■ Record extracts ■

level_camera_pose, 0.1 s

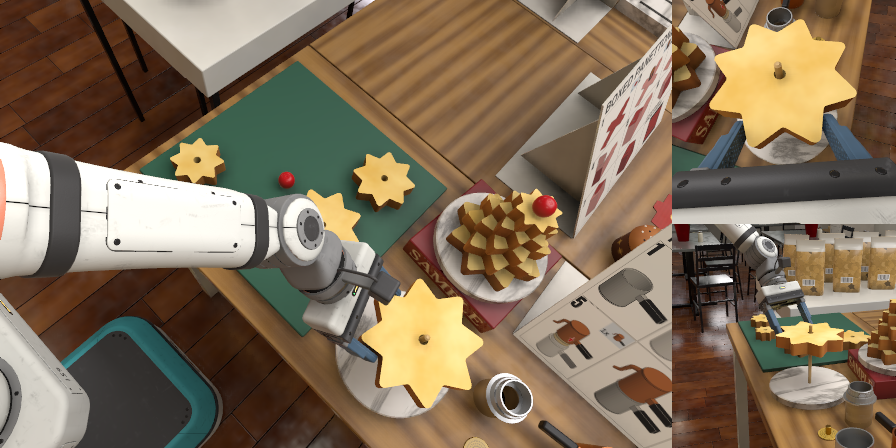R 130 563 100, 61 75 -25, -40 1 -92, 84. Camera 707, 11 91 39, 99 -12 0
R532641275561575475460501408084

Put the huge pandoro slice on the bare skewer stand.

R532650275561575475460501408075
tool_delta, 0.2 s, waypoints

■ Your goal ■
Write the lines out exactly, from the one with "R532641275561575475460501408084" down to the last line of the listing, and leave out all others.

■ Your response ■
R532641275561575475460501408084

Put the huge pandoro slice on the bare skewer stand.

R532650275561575475460501408075
tool_delta, 0.2 s, waypoints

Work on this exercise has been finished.